Siro Darlan: o morro não tem vez

Esse é o ritmo que todo povo tem o direito de sambar: a igualdade dos direitos e acesso aos bens garantidos a todos os brasileiros

Por O Dia

Rio - O aniversário de morte de Getúlio Vargas me fez meditar sobre o atual estado de perdas de direitos que estamos enfrentando. Na magistratura se fala que somos a bola da vez, porque estamos na berlinda do ódio dos políticos que se acham vítimas das ações do Ministério Público e do Judiciário. No operariado, a tristeza de ver todos os direitos sociais conquistados sendo tungados pela ação legislativa que procura servir aos interesses do capital. Se nós, magistrados, cochilamos quando do primeiro assalto aos direitos constitucionais e aplaudimos a derrubada de uma presidente honesta, devíamos saber que após um golpe permitido pelo Judiciário conivente haveria mais o que perder.

No Rio de Janeiro, enquanto o Judiciário continua deixando de ver e coibir os abusos policiais, o Exército Brasileiro, sagrada instituição com finalidades de proteção ao Estado de Direito e aos interesses da Pátria, é transformado em polícia para cassar os direitos dos habitantes das comunidades pobres e da periferia, sob o falso pretexto de caçar bandidos. Faz um papelão maculando suas tradições, pois, além de deixar vazar suas operações, são pífios os resultados da ação de polícia. Mas, não nos esqueçamos, todo esse abuso foi autorizado, ao arrepio da Constituição, por uma juíza.

O povo pensa que tudo que um juiz autoriza é legal, e isso é um engano. Mas quando derem voz ao morro, e parece que o povo das favelas já está se organizando através da Frente Popular das FavelasCufa, toda cidadã vai literalmente sambar. As ideias de respeito às diferenças étnicas, sociais, de gênero e de democracia crescem, espalham-se e empolgam as massas na luta pela reconquista da liberdade.

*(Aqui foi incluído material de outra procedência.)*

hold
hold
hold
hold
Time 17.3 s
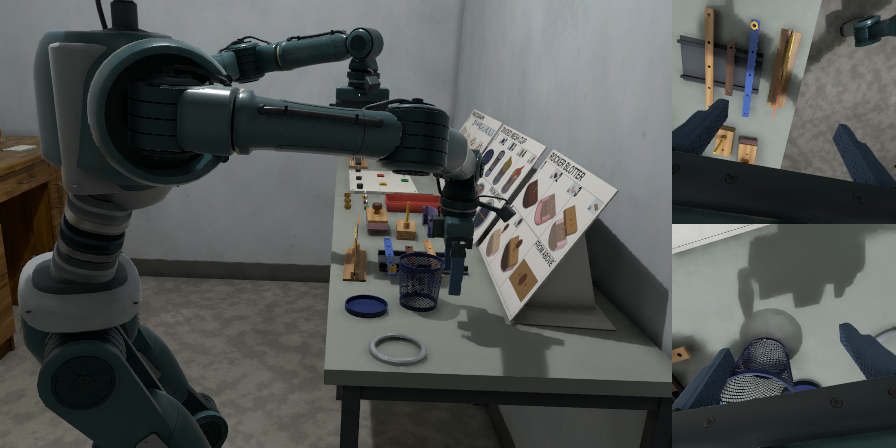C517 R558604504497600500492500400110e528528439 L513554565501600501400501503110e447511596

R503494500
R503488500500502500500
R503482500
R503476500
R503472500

A consciência do papel grandioso e importante das organizações do operariado unirá  novamente a população, e ninguém poderá deter o retorno à legalidade, sem a crueldade e o cinismo das instituições que a tudo assistem passivamente,  como se não fizessem parte dessa mesma sociedade e como se não fossem também vítimas dessa ação escravocrata do povo trabalhador. A resistência organizada e pacifica faz-se necessária para que, através de um diálogo permanente e amplo, possamos reverter essa política de poucos a dominar a maioria silenciosa, sacrificando milhões de homens e mulheres que não têm acesso ao processo educacional, a uma saúde que garanta o acesso de todos à propriedade com bem comum. Democratizar o processo de plantação e consumo com o direito às terras democraticamente distribuídas, sem que haja latifúndios improdutivos, nem a destruição da natureza pela cobiça dos monetaristas e materialistas. 

Esse é o ritmo que todo povo tem o direito de sambar: a igualdade dos direitos e acesso aos bens garantidos a todos os brasileiros.